PerspectiveCytoskeleton

Intermediate Filaments as Signaling Platforms

See allHide authors and affiliations

Science's STKE  19 Dec 2006:
Vol. 2006, Issue 366, pp. pe53
DOI: 10.1126/stke.3662006pe53

Abstract

Intermediate filaments (IFs) are cytoskeletal structures that are crucial for maintaining the structural and mechanical integrity of cells and tissues. Intriguingly, a wide range of previously unknown nonmechanical roles for the IF cytoskeleton are emerging: Recent studies have linked IFs to the integration of signals related to the determination of cell size, the regulation of cell migration and cell survival, and the buffering of the effects of stress-activated kinases. The characteristic structural features and expression patterns of the different members of this diverse family of highly abundant proteins make them well suited to act as cell- and tissue-specific modifiers and organizers of signaling.
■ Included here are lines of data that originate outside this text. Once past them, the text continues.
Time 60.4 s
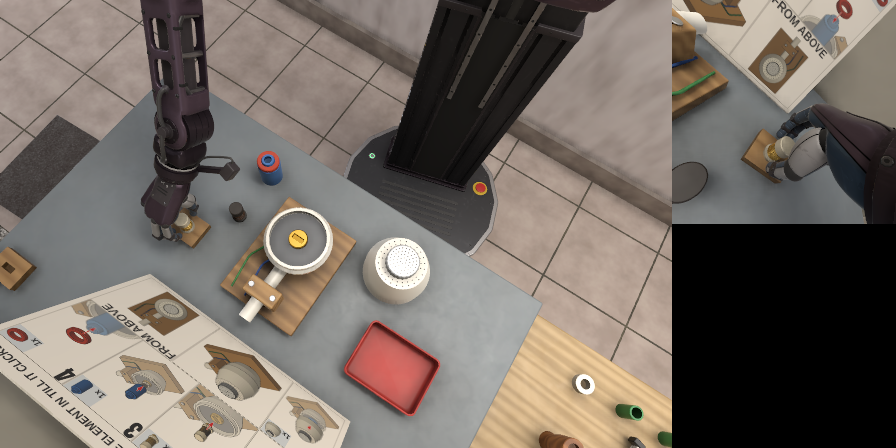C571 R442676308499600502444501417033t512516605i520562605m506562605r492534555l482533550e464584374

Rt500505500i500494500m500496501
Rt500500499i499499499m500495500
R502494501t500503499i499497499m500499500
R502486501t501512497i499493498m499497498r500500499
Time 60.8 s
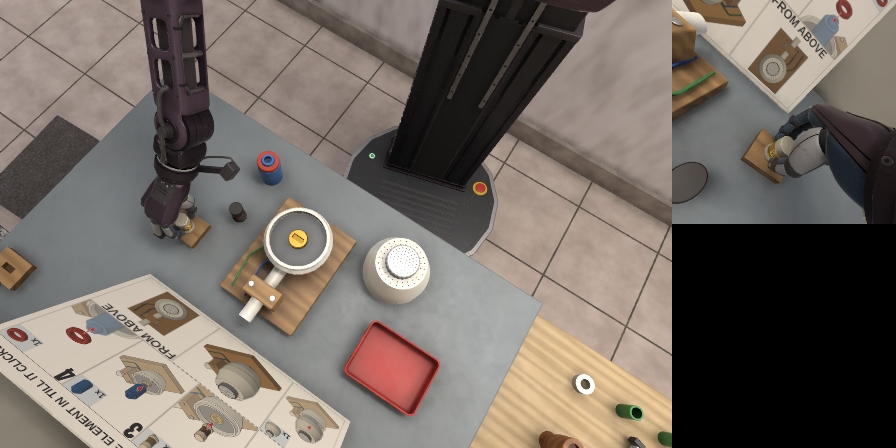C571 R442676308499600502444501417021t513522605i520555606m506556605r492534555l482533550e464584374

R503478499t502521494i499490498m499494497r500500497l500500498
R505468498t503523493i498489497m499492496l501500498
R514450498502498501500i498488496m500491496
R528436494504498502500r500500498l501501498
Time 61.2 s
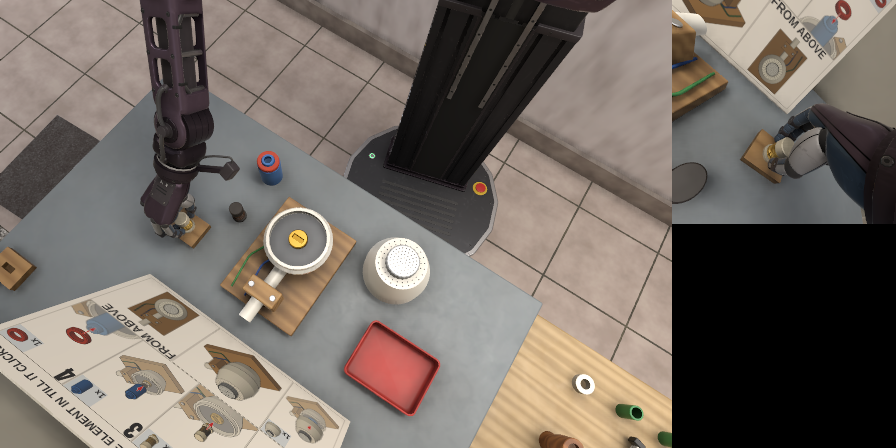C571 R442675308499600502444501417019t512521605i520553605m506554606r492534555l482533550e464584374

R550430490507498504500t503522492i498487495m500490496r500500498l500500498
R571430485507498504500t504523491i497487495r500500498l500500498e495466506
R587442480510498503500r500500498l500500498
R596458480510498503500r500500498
Intermediate filaments (IFs) constitute an extensive cytoskeletal network that extends from the nuclear envelope throughout the cytoplasm of eukaryotic cells. IFs are composed of more than 70 different IF proteins, which are expressed in a tissue- and differentiation state–specific manner [reviewed in (1, 2)]. IF proteins are divided into five different types based on their characteristic molecular features (Table 1): Type I to IV IF proteins form cytoplasmic IFs, whereas type V IF proteins, the lamins, constitute a filamentous network inside the nuclear membrane [for detailed review, see (1)]. Although the IF proteins share a well-conserved α-helical rod domain, which is crucial for polymer assembly, their N- and C-termini show remarkable sequence variability. These variable domains, which include a broad range of potential interaction motifs, are likely to underlie the wide-ranging biochemical and physiological properties of members of this protein family (1).

Table 1.

Classification of intermediate filaments.
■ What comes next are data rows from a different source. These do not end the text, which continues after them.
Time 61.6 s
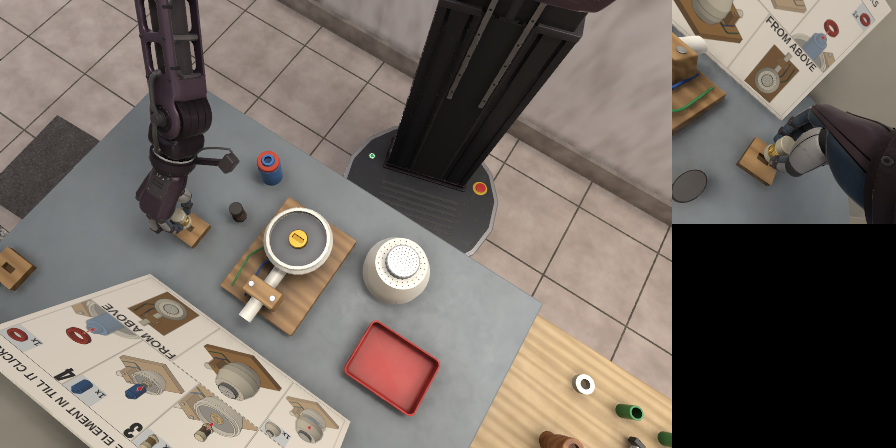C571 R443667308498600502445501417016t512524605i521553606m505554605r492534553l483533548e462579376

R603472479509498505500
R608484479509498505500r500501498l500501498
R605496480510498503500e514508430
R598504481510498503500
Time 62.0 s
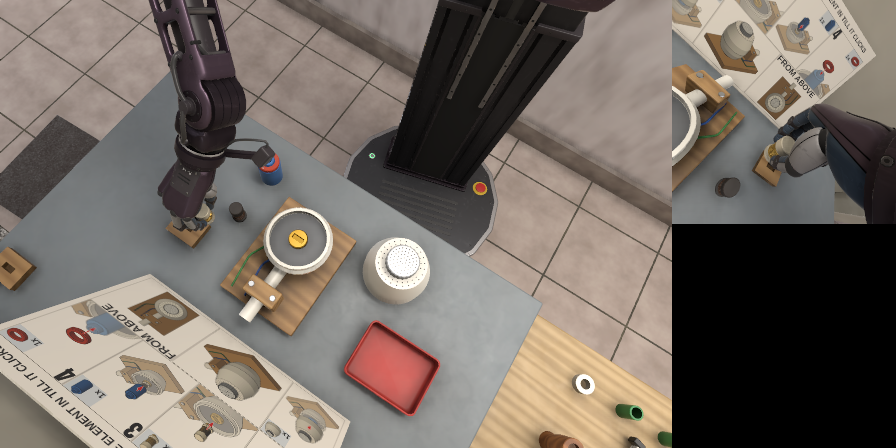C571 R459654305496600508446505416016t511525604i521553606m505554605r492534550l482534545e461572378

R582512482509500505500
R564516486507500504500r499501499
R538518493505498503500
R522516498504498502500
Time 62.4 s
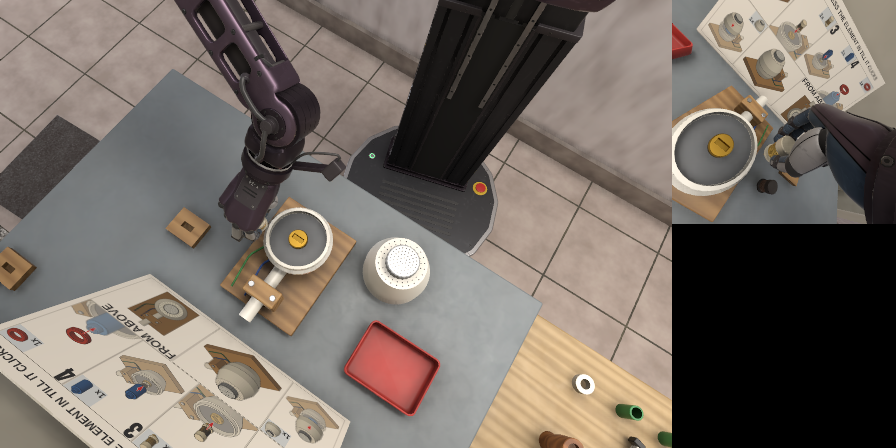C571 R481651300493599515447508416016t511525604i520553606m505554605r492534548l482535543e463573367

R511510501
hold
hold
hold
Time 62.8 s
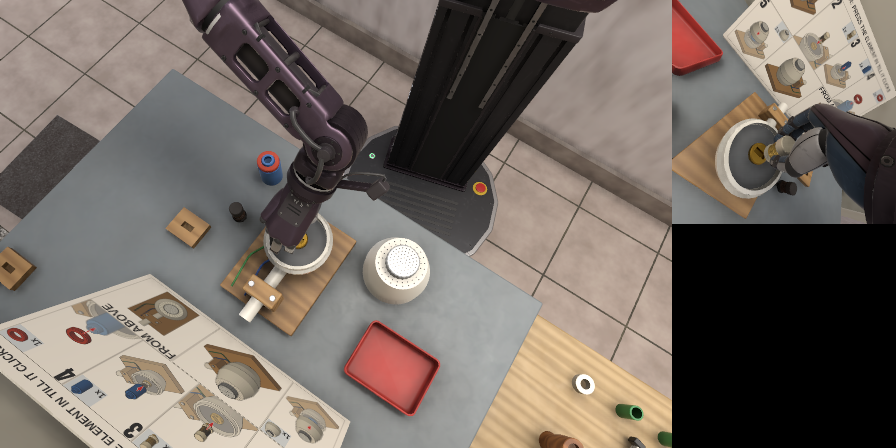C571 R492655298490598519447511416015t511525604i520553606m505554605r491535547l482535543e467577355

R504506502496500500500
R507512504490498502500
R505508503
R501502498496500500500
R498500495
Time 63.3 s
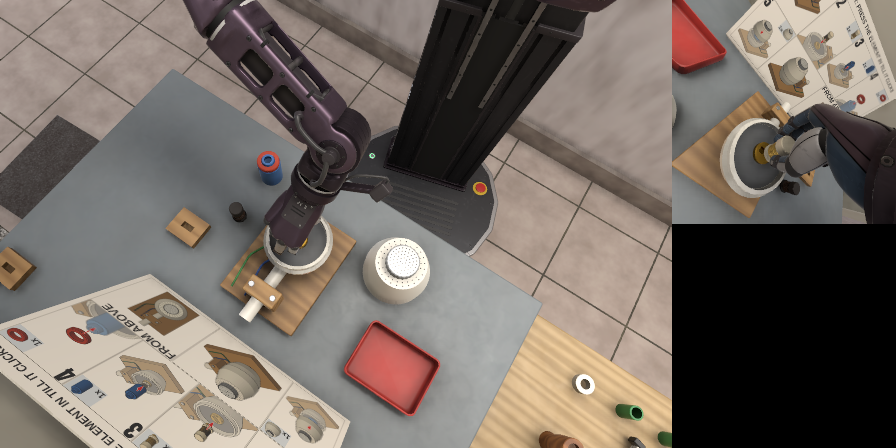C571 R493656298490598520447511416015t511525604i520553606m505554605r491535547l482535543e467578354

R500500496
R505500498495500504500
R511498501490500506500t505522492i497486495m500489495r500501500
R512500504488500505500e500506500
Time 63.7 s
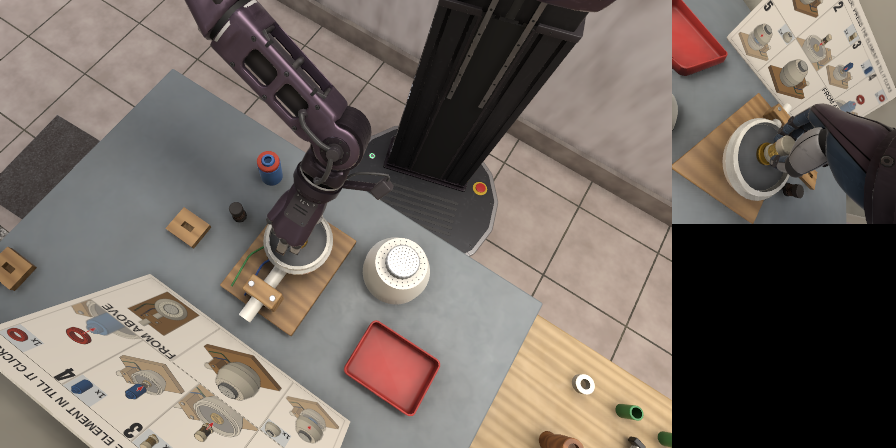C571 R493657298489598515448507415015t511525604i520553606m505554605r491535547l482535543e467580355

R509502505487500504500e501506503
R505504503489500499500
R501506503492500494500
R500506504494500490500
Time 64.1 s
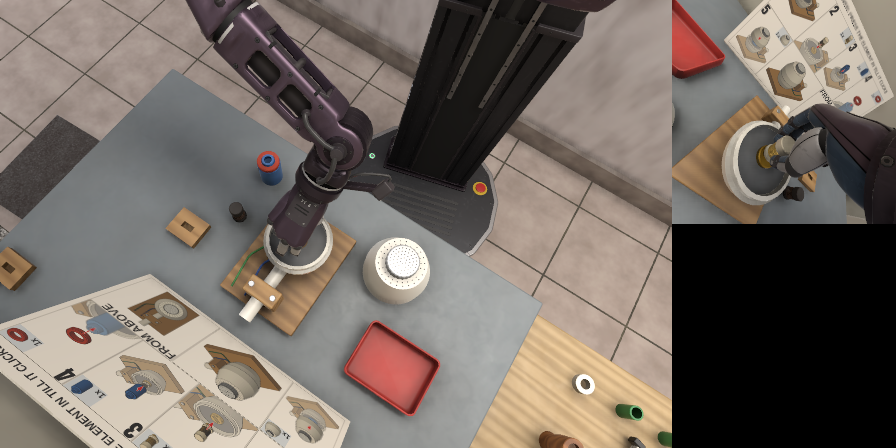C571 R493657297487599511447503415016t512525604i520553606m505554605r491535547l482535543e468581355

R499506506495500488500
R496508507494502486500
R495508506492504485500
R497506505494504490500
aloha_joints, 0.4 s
IFs were originally regarded as relatively static cytoskeletal structures, the main function of which was mechanical support (1). However, this view of IFs is rapidly changing. IF networks are highly dynamic, showing continuous exchange between polymer and soluble subunits [reviewed in (2)]; they interact with other cytoskeletal systems [reviewed in (3)]; and they are actively regulated by phosphorylation and other posttranslational modifications (2). More surprisingly, based on results from IF-related diseases and from different animal models [knockout (KO) mice and transgenic mice expressing functional mutations], IF proteins are involved in a whole range of metabolic, signaling, and regulatory processes that are by no means directly related to their mechanical functions. Rather, these functions appear to depend on the ability of IFs to sequester or act as scaffolds for various molecules involved in cell signaling.
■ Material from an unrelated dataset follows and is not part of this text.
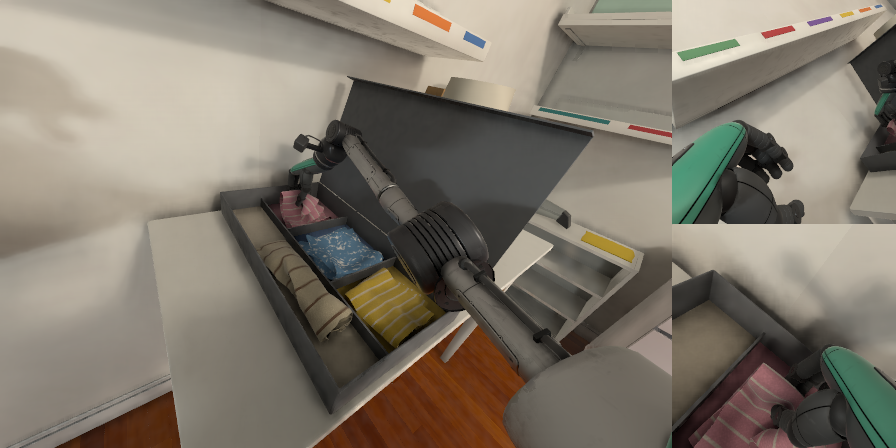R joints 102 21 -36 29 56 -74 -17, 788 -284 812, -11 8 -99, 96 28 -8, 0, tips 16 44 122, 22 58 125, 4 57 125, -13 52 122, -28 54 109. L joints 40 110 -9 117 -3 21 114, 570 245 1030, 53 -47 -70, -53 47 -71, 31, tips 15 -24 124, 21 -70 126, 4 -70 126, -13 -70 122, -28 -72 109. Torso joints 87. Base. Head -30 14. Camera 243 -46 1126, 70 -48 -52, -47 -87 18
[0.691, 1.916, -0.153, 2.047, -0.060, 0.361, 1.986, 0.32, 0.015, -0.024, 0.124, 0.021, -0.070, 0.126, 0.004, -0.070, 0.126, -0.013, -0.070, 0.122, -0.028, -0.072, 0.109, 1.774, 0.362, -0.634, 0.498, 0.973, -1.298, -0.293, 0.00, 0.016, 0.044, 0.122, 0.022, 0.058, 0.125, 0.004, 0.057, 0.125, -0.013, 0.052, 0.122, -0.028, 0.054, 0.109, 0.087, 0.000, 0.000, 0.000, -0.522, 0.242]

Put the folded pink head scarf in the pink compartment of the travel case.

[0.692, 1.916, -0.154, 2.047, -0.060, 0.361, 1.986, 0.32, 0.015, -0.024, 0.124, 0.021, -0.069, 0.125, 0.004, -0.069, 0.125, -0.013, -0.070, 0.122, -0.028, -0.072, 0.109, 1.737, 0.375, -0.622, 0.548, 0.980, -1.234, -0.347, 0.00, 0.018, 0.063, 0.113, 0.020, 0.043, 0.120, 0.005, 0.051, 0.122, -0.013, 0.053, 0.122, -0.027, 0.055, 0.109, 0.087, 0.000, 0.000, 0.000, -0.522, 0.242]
IFs as Buffers of Cellular Stress Signals

Many of the emerging signaling interactions relate to cell stress tolerance and cell survival. In this respect, IFs, including keratins 8 and 18 (K8 and K18) of simple epithelia, are phosphorylated during different forms of cell stress [for review, see (2)]. A clue to the physiological role of stress-mediated IF phosphorylation involved data showing that the K18 Ser52→Ala52 (S52A) mutation, which eliminates phosphorylation on this residue, predisposes transgenic mice to hepatotoxic injury, indicating that keratin phosphorylation could have a protective effect (4). This paradigm of a protective role of keratin phosphorylation was recently extended to a human liver disease–associated mutation, K8 Gly61→Cys61 (G61C) (5). Transgenic mice overexpressing K8 with this mutation were more prone to liver injury and apoptosis than were wild-type mice (5). Moreover, the G61C mutation inhibited K8 phosphorylation at Ser73, which is targeted by the stress-activated protein kinases, such as p38 kinase, JNK (c-Jun N-terminal kinase), and p42 (5). Because the susceptibility to injury of mice overexpressing a Ser73→Ala73 (S73A) mutant was the same as that of mice overexpressing the G61C mutant, the authors postulated that keratins protect tissues from injuries by serving as a "phosphate sponge" that absorbs stress-induced kinase activity (Fig. 1). The authors proposed that the decrease in keratin phosphorylation in the G61C mutant was due to lack of accessibility of the kinase to Ser73 (5). The amino acid sequence surrounding Ser73 in K8 resembles phosphorylation motifs found in other type-II keratins (K4, K5, and K6) that also become phosphorylated during stress (6), indicating that this type of phosphate buffering could be a general phenomenon in type-II keratins (5).

Fig. 1.

Schematic presentation of intermediate filament interactions with different signaling entities. By acting as stress kinase buffers and through their positioning and scaffolding of signaling molecules, the intermediate filaments act as signal integrators and determinants of key cellular processes. The tissue-specific expression and distribution of these high-abundance proteins make them suitable for cell- and tissue-specific signal functions. The cell in the background displays the vimentin intermediate filament network in a fibroblast transfected with vimentin–green fluorescent protein. [Confocal image courtesy of Mikko Nieminen]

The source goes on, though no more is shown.